現在は株式会社ビットキーのエンジニアリングマネジメント室(EMO)に所属する。組織開発、技術広報、採用をミッションに掲げるEMOでは、スクラムマスターとしてのチーム支援、技術広報の評価・計画・業務プロセスの立ち上げ、開発者採用の推進、業務改善、評価指標の作成など、その時々で組織の成長に最も貢献する役割を柔軟に担う。
「最初からこの情報がまとまっていれば、もっと早く成果を出せたのに…」
あなたもこんな場面に遭遇したことはありませんか?
「あの仕様って、デザイン、ドキュメントと実装のどれが正しいんだろう?」
「この組織内で、マネージャーやテックリードへは何が期待されているんだろう?」
「このポジションの採用基準って、何を元に判断しているんだろう?」
特に新しい役割やタスクを担うたび、言語化されていない業務プロセスを解き明かしてきた方ほど、そのように感じるのではないでしょうか。
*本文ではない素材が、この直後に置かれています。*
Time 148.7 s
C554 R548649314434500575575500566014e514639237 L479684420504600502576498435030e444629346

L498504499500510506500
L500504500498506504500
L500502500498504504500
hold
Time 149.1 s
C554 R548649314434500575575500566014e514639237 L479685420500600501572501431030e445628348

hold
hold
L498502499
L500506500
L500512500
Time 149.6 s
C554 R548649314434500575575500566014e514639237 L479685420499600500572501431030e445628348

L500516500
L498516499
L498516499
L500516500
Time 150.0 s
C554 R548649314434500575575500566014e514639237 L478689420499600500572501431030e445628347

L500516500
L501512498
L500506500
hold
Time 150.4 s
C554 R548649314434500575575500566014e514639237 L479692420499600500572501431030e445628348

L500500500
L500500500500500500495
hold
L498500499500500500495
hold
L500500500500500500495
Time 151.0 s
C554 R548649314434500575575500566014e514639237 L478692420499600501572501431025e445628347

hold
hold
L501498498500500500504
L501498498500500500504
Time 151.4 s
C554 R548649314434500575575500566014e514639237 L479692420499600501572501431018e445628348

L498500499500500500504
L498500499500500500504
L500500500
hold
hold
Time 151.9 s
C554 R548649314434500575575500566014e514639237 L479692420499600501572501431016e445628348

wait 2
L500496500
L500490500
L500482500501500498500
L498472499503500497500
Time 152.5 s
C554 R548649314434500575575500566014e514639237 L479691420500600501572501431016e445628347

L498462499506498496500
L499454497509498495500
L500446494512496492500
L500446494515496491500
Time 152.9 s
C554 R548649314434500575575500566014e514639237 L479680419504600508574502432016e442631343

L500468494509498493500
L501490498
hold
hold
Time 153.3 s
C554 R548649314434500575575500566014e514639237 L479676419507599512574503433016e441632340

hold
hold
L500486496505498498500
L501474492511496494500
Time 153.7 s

その後オンボーディング担当者や上司に質問をすると、「ここは〇〇さんしか知らないところだね」とたらい回しにされるなんてことも…。
ただ、私の観測範囲では、業務を「引き継がれる」側としては多くの人が先述のような体験をしているものの、「引き継ぐ」側に回ったときに意識的に引継ぎを進める人は多くないように思えます。
そこで今回はこれまで様々な業務を引き継いできた経験を活かし、引継ぎのノウハウについてお届けします。本稿ではまず、「なぜ引継ぎは難しいのか」を紐解いていきます。続く第2回では引継ぎの具体的な手法、第3回では後任者の自走を支えるサポート方法についてまとめていきます。
先述の通り、引継ぎは組織内で求められている重要な業務でありながら、「丁寧で体系的な引継ぎ」はなかなか行われません。
ではなぜ、引継ぎは不完全なまま終わったり、そもそも着手すらされないのか。以下によくある3つのケースをあげてみます。
重要なはずの引継ぎに時間を確保できないのは、すでに前任者の業務量がパンク状態になっているからではないでしょうか?
このパンク状態の正体を理解するために、まずアプリケーション設計におけるアンチパターンとして知られる「巨大な泥団子(Big Ball of Mud – BBoM)」という概念を紹介します。
これは、無秩序に拡張・修正が繰り返された結果、全体像の把握や部分的な変更が極めて困難になったシステムを指します。そして、特定の個人に業務や期待が集中してしまいパンクに至るプロセスは、このシステムが形成される過程と驚くほどよく似ています。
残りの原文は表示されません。